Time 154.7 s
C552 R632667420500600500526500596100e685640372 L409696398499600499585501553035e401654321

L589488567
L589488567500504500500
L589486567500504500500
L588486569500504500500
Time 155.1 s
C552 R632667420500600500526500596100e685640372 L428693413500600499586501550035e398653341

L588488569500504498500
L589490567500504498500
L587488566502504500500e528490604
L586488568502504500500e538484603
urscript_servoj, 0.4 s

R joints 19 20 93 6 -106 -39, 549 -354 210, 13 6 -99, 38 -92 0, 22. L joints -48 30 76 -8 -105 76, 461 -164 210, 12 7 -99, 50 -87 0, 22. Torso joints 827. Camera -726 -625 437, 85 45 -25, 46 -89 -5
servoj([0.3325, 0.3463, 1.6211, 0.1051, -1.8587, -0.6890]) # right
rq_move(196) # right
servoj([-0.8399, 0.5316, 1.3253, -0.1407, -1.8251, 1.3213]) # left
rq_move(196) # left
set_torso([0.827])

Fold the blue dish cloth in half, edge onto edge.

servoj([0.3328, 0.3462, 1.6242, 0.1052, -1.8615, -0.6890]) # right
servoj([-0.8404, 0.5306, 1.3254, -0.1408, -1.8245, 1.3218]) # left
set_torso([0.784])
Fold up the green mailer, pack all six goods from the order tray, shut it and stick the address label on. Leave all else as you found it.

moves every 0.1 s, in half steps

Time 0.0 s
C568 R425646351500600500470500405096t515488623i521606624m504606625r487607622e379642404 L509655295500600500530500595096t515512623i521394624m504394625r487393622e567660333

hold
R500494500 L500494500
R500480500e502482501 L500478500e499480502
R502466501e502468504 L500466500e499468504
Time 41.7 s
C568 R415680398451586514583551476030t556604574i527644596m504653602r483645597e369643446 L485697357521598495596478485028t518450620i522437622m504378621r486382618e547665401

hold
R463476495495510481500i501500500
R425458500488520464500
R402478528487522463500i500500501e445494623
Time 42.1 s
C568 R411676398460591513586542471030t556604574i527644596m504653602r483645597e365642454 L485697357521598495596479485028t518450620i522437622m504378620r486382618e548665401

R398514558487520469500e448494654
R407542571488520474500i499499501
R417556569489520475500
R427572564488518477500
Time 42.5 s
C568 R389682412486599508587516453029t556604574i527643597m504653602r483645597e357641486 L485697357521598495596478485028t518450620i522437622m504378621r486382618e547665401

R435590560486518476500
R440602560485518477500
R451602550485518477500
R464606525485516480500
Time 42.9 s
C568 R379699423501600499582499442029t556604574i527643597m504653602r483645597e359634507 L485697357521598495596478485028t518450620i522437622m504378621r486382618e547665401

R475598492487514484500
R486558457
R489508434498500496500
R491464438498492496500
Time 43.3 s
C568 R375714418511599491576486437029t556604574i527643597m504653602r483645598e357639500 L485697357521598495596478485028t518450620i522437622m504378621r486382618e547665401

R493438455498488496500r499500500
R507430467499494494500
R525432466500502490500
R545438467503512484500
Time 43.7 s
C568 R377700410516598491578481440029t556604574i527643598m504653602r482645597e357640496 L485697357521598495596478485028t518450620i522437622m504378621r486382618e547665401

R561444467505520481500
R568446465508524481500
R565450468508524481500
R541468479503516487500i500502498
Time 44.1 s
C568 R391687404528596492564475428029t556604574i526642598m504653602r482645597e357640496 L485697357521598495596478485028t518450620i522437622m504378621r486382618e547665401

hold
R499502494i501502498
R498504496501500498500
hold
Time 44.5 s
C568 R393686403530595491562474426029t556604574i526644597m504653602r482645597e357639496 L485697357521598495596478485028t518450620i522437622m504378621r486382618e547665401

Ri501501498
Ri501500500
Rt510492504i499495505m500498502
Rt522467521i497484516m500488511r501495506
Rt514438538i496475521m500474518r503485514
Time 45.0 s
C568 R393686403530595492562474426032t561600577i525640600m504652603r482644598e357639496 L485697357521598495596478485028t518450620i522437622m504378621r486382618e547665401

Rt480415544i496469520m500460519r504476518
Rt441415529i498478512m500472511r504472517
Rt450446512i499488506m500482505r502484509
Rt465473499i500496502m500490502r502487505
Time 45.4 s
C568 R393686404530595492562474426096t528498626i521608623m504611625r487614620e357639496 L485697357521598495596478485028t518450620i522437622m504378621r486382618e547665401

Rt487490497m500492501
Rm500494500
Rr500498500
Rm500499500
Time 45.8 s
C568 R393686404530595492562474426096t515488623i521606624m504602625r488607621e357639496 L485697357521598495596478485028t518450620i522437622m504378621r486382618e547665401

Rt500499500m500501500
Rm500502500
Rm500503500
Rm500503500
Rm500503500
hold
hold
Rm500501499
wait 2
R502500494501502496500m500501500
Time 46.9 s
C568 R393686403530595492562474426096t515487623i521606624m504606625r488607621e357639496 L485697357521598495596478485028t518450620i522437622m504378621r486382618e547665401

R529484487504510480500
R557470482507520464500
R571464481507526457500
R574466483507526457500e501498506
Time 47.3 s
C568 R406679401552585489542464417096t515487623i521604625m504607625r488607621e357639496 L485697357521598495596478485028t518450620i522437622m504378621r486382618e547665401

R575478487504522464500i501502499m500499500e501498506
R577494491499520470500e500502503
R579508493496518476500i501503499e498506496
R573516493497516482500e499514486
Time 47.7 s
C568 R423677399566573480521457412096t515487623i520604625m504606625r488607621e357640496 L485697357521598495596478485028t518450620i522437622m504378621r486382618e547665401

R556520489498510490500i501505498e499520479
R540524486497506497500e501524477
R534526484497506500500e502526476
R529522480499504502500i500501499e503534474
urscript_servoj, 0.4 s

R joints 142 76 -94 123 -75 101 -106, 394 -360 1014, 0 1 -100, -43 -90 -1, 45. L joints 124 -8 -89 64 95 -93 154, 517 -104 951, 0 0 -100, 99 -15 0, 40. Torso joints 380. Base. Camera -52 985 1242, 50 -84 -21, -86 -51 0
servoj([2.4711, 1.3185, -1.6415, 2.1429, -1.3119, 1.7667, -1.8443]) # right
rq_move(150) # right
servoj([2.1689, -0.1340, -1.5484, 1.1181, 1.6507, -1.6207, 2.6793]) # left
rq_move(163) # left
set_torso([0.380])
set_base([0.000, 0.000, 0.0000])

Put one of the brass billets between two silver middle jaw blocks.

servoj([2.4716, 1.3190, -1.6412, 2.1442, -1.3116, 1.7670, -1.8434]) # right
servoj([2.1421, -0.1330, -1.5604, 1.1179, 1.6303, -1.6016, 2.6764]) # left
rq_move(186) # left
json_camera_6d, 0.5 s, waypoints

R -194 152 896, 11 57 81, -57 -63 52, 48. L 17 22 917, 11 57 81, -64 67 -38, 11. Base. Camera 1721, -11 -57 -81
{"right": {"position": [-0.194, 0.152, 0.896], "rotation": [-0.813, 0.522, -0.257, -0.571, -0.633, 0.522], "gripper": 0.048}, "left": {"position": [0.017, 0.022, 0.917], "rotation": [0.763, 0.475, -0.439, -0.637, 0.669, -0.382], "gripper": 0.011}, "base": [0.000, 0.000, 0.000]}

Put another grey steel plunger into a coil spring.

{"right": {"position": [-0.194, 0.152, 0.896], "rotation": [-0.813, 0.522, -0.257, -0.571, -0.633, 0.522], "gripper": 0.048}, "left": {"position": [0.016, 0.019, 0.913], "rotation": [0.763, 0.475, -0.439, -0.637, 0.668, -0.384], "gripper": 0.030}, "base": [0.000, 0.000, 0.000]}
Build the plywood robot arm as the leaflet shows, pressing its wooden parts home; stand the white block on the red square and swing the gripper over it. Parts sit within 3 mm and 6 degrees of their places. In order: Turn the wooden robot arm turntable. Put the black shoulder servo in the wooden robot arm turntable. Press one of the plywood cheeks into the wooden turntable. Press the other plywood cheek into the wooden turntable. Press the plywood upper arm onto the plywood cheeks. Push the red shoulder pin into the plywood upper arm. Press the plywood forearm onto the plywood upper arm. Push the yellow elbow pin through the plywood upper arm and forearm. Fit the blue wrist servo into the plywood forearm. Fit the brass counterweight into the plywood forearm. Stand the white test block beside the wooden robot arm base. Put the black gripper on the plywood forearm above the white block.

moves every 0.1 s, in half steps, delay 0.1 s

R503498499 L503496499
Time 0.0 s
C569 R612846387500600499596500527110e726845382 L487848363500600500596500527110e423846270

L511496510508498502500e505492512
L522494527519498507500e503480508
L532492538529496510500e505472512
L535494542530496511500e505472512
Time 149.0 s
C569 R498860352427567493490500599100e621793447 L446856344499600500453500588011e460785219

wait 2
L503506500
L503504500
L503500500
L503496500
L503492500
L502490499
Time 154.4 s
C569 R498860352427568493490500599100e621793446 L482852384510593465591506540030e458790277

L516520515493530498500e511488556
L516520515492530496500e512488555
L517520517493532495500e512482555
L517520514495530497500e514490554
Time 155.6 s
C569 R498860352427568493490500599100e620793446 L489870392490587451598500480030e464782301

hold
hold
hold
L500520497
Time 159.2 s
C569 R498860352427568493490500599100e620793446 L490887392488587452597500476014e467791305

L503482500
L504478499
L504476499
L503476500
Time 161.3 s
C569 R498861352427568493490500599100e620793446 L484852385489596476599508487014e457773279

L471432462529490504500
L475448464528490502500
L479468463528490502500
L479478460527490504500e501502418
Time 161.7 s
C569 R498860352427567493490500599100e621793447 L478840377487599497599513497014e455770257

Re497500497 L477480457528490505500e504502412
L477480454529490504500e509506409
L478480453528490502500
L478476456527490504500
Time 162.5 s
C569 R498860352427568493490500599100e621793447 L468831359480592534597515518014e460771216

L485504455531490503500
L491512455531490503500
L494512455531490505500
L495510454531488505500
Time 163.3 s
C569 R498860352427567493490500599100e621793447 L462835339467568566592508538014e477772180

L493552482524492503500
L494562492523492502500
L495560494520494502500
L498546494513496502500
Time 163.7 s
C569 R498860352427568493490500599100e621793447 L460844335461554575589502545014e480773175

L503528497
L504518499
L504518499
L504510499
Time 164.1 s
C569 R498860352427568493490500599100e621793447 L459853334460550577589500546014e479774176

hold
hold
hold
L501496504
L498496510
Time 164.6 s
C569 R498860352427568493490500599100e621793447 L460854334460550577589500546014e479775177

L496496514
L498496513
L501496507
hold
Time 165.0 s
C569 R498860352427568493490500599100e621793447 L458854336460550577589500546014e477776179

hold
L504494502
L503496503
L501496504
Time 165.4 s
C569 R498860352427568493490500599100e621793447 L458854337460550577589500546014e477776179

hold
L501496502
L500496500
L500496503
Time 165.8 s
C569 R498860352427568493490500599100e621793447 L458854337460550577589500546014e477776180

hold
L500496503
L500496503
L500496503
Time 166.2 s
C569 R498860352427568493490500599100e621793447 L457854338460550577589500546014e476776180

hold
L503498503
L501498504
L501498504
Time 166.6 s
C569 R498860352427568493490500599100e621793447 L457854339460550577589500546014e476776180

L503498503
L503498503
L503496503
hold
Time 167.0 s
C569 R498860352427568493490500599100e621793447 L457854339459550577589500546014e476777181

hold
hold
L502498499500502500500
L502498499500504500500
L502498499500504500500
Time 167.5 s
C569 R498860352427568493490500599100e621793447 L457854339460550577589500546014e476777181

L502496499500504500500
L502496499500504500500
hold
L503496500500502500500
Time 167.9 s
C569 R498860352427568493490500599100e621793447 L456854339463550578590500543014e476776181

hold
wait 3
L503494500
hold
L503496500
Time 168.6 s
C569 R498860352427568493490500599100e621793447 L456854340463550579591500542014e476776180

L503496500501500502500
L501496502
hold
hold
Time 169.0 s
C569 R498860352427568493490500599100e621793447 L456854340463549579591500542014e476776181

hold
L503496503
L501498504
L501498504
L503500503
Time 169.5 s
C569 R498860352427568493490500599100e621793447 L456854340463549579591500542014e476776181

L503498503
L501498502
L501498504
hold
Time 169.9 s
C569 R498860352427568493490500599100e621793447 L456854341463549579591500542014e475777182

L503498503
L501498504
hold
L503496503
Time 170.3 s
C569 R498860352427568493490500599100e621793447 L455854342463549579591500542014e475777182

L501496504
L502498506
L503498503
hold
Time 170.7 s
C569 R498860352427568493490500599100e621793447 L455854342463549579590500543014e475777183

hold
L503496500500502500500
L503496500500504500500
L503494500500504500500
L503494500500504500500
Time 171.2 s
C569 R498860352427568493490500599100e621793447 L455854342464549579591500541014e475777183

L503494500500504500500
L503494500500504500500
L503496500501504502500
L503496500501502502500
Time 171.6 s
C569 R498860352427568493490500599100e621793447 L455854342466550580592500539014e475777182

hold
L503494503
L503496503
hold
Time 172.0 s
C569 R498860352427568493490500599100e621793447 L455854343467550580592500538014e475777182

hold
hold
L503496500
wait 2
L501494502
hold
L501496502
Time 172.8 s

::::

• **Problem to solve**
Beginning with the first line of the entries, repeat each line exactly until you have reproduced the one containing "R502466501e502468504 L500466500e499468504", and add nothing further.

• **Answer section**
Time 154.7 s
C552 R632667420500600500526500596100e685640372 L409696398499600499585501553035e401654321

L589488567
L589488567500504500500
L589486567500504500500
L588486569500504500500
Time 155.1 s
C552 R632667420500600500526500596100e685640372 L428693413500600499586501550035e398653341

L588488569500504498500
L589490567500504498500
L587488566502504500500e528490604
L586488568502504500500e538484603
urscript_servoj, 0.4 s

R joints 19 20 93 6 -106 -39, 549 -354 210, 13 6 -99, 38 -92 0, 22. L joints -48 30 76 -8 -105 76, 461 -164 210, 12 7 -99, 50 -87 0, 22. Torso joints 827. Camera -726 -625 437, 85 45 -25, 46 -89 -5
servoj([0.3325, 0.3463, 1.6211, 0.1051, -1.8587, -0.6890]) # right
rq_move(196) # right
servoj([-0.8399, 0.5316, 1.3253, -0.1407, -1.8251, 1.3213]) # left
rq_move(196) # left
set_torso([0.827])

Fold the blue dish cloth in half, edge onto edge.

servoj([0.3328, 0.3462, 1.6242, 0.1052, -1.8615, -0.6890]) # right
servoj([-0.8404, 0.5306, 1.3254, -0.1408, -1.8245, 1.3218]) # left
set_torso([0.784])
Fold up the green mailer, pack all six goods from the order tray, shut it and stick the address label on. Leave all else as you found it.

moves every 0.1 s, in half steps

Time 0.0 s
C568 R425646351500600500470500405096t515488623i521606624m504606625r487607622e379642404 L509655295500600500530500595096t515512623i521394624m504394625r487393622e567660333

hold
R500494500 L500494500
R500480500e502482501 L500478500e499480502
R502466501e502468504 L500466500e499468504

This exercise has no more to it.